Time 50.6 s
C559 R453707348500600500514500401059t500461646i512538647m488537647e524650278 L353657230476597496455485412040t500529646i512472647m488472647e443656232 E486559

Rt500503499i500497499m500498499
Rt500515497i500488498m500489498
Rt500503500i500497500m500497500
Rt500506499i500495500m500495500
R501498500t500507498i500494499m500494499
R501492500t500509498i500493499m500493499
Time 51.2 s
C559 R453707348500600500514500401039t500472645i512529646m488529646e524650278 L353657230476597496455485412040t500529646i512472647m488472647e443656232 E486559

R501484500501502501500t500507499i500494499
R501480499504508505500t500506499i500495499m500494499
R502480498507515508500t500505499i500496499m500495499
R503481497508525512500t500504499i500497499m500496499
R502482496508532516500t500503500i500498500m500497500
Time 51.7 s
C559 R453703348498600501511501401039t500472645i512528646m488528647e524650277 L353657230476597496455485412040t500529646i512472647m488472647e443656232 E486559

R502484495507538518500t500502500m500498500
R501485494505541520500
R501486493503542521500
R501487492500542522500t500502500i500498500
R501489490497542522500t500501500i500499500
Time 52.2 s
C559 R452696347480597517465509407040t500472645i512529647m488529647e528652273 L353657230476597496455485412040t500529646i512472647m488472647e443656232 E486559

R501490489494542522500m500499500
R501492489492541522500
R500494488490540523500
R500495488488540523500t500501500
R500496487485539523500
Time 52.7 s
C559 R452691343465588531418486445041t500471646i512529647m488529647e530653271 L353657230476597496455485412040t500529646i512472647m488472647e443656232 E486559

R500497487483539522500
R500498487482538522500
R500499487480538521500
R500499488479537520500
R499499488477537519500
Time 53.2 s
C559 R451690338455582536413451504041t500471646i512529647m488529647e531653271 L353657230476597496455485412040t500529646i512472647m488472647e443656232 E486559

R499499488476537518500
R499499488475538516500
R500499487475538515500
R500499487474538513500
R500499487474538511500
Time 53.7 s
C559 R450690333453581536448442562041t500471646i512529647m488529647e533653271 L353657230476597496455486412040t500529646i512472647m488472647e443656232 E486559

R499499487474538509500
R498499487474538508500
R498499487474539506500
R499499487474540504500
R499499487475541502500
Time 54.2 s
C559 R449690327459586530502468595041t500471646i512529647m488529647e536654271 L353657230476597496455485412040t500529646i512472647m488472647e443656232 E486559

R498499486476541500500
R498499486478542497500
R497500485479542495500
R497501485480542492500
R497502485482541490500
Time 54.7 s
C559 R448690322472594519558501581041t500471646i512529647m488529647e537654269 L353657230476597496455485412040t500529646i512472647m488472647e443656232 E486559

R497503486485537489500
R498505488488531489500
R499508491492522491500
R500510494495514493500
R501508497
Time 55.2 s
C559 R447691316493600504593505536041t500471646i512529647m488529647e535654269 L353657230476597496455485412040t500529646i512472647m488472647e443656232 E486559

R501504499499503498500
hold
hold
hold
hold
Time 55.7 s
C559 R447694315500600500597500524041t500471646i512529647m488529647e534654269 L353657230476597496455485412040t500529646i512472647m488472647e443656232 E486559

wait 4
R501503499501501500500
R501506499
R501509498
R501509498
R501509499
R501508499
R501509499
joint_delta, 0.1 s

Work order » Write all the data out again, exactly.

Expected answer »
Time 50.6 s
C559 R453707348500600500514500401059t500461646i512538647m488537647e524650278 L353657230476597496455485412040t500529646i512472647m488472647e443656232 E486559

Rt500503499i500497499m500498499
Rt500515497i500488498m500489498
Rt500503500i500497500m500497500
Rt500506499i500495500m500495500
R501498500t500507498i500494499m500494499
R501492500t500509498i500493499m500493499
Time 51.2 s
C559 R453707348500600500514500401039t500472645i512529646m488529646e524650278 L353657230476597496455485412040t500529646i512472647m488472647e443656232 E486559

R501484500501502501500t500507499i500494499
R501480499504508505500t500506499i500495499m500494499
R502480498507515508500t500505499i500496499m500495499
R503481497508525512500t500504499i500497499m500496499
R502482496508532516500t500503500i500498500m500497500
Time 51.7 s
C559 R453703348498600501511501401039t500472645i512528646m488528647e524650277 L353657230476597496455485412040t500529646i512472647m488472647e443656232 E486559

R502484495507538518500t500502500m500498500
R501485494505541520500
R501486493503542521500
R501487492500542522500t500502500i500498500
R501489490497542522500t500501500i500499500
Time 52.2 s
C559 R452696347480597517465509407040t500472645i512529647m488529647e528652273 L353657230476597496455485412040t500529646i512472647m488472647e443656232 E486559

R501490489494542522500m500499500
R501492489492541522500
R500494488490540523500
R500495488488540523500t500501500
R500496487485539523500
Time 52.7 s
C559 R452691343465588531418486445041t500471646i512529647m488529647e530653271 L353657230476597496455485412040t500529646i512472647m488472647e443656232 E486559

R500497487483539522500
R500498487482538522500
R500499487480538521500
R500499488479537520500
R499499488477537519500
Time 53.2 s
C559 R451690338455582536413451504041t500471646i512529647m488529647e531653271 L353657230476597496455485412040t500529646i512472647m488472647e443656232 E486559

R499499488476537518500
R499499488475538516500
R500499487475538515500
R500499487474538513500
R500499487474538511500
Time 53.7 s
C559 R450690333453581536448442562041t500471646i512529647m488529647e533653271 L353657230476597496455486412040t500529646i512472647m488472647e443656232 E486559

R499499487474538509500
R498499487474538508500
R498499487474539506500
R499499487474540504500
R499499487475541502500
Time 54.2 s
C559 R449690327459586530502468595041t500471646i512529647m488529647e536654271 L353657230476597496455485412040t500529646i512472647m488472647e443656232 E486559

R498499486476541500500
R498499486478542497500
R497500485479542495500
R497501485480542492500
R497502485482541490500
Time 54.7 s
C559 R448690322472594519558501581041t500471646i512529647m488529647e537654269 L353657230476597496455485412040t500529646i512472647m488472647e443656232 E486559

R497503486485537489500
R498505488488531489500
R499508491492522491500
R500510494495514493500
R501508497
Time 55.2 s
C559 R447691316493600504593505536041t500471646i512529647m488529647e535654269 L353657230476597496455485412040t500529646i512472647m488472647e443656232 E486559

R501504499499503498500
hold
hold
hold
hold
Time 55.7 s
C559 R447694315500600500597500524041t500471646i512529647m488529647e534654269 L353657230476597496455485412040t500529646i512472647m488472647e443656232 E486559

wait 4
R501503499501501500500
R501506499
R501509498
R501509498
R501509499
R501508499
R501509499
joint_delta, 0.1 s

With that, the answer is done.